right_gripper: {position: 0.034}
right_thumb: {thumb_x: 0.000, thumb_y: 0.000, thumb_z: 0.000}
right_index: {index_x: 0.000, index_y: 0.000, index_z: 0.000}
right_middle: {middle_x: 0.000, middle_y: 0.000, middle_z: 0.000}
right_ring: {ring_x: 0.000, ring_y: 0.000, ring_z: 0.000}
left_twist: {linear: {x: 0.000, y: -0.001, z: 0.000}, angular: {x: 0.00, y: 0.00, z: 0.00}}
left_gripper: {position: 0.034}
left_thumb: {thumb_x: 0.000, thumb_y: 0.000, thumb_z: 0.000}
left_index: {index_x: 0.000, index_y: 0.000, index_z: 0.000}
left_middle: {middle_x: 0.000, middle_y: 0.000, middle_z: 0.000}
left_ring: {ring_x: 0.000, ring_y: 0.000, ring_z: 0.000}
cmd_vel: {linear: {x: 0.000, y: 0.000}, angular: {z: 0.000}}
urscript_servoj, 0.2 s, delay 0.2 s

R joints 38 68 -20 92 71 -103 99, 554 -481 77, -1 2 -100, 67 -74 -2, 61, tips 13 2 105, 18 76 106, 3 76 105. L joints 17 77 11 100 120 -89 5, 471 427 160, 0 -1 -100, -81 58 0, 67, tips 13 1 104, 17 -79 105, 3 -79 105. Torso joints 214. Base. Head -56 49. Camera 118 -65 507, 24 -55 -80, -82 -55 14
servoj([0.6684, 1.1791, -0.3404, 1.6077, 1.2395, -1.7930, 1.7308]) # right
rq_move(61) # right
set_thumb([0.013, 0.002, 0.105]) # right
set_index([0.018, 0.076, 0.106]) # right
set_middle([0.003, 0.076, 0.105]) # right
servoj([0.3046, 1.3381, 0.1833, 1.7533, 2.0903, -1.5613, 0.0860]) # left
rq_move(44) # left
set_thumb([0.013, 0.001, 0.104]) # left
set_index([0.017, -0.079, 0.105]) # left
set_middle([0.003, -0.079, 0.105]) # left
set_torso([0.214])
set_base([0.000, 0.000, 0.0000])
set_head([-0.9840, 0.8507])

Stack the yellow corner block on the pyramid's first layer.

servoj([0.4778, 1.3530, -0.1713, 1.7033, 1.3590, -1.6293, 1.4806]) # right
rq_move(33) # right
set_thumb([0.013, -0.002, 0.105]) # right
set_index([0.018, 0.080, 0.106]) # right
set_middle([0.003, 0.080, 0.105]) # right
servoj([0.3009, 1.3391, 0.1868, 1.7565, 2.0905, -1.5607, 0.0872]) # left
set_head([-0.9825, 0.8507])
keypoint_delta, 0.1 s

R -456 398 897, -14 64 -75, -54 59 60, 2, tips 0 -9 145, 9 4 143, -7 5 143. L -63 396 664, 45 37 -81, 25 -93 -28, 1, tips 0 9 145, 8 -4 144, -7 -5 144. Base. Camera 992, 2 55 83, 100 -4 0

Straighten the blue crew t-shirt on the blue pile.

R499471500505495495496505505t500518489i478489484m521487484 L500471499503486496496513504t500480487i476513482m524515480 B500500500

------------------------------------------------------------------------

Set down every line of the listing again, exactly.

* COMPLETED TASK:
right_gripper: {position: 0.034}
right_thumb: {thumb_x: 0.000, thumb_y: 0.000, thumb_z: 0.000}
right_index: {index_x: 0.000, index_y: 0.000, index_z: 0.000}
right_middle: {middle_x: 0.000, middle_y: 0.000, middle_z: 0.000}
right_ring: {ring_x: 0.000, ring_y: 0.000, ring_z: 0.000}
left_twist: {linear: {x: 0.000, y: -0.001, z: 0.000}, angular: {x: 0.00, y: 0.00, z: 0.00}}
left_gripper: {position: 0.034}
left_thumb: {thumb_x: 0.000, thumb_y: 0.000, thumb_z: 0.000}
left_index: {index_x: 0.000, index_y: 0.000, index_z: 0.000}
left_middle: {middle_x: 0.000, middle_y: 0.000, middle_z: 0.000}
left_ring: {ring_x: 0.000, ring_y: 0.000, ring_z: 0.000}
cmd_vel: {linear: {x: 0.000, y: 0.000}, angular: {z: 0.000}}
urscript_servoj, 0.2 s, delay 0.2 s

R joints 38 68 -20 92 71 -103 99, 554 -481 77, -1 2 -100, 67 -74 -2, 61, tips 13 2 105, 18 76 106, 3 76 105. L joints 17 77 11 100 120 -89 5, 471 427 160, 0 -1 -100, -81 58 0, 67, tips 13 1 104, 17 -79 105, 3 -79 105. Torso joints 214. Base. Head -56 49. Camera 118 -65 507, 24 -55 -80, -82 -55 14
servoj([0.6684, 1.1791, -0.3404, 1.6077, 1.2395, -1.7930, 1.7308]) # right
rq_move(61) # right
set_thumb([0.013, 0.002, 0.105]) # right
set_index([0.018, 0.076, 0.106]) # right
set_middle([0.003, 0.076, 0.105]) # right
servoj([0.3046, 1.3381, 0.1833, 1.7533, 2.0903, -1.5613, 0.0860]) # left
rq_move(44) # left
set_thumb([0.013, 0.001, 0.104]) # left
set_index([0.017, -0.079, 0.105]) # left
set_middle([0.003, -0.079, 0.105]) # left
set_torso([0.214])
set_base([0.000, 0.000, 0.0000])
set_head([-0.9840, 0.8507])

Stack the yellow corner block on the pyramid's first layer.

servoj([0.4778, 1.3530, -0.1713, 1.7033, 1.3590, -1.6293, 1.4806]) # right
rq_move(33) # right
set_thumb([0.013, -0.002, 0.105]) # right
set_index([0.018, 0.080, 0.106]) # right
set_middle([0.003, 0.080, 0.105]) # right
servoj([0.3009, 1.3391, 0.1868, 1.7565, 2.0905, -1.5607, 0.0872]) # left
set_head([-0.9825, 0.8507])
keypoint_delta, 0.1 s

R -456 398 897, -14 64 -75, -54 59 60, 2, tips 0 -9 145, 9 4 143, -7 5 143. L -63 396 664, 45 37 -81, 25 -93 -28, 1, tips 0 9 145, 8 -4 144, -7 -5 144. Base. Camera 992, 2 55 83, 100 -4 0

Straighten the blue crew t-shirt on the blue pile.

R499471500505495495496505505t500518489i478489484m521487484 L500471499503486496496513504t500480487i476513482m524515480 B500500500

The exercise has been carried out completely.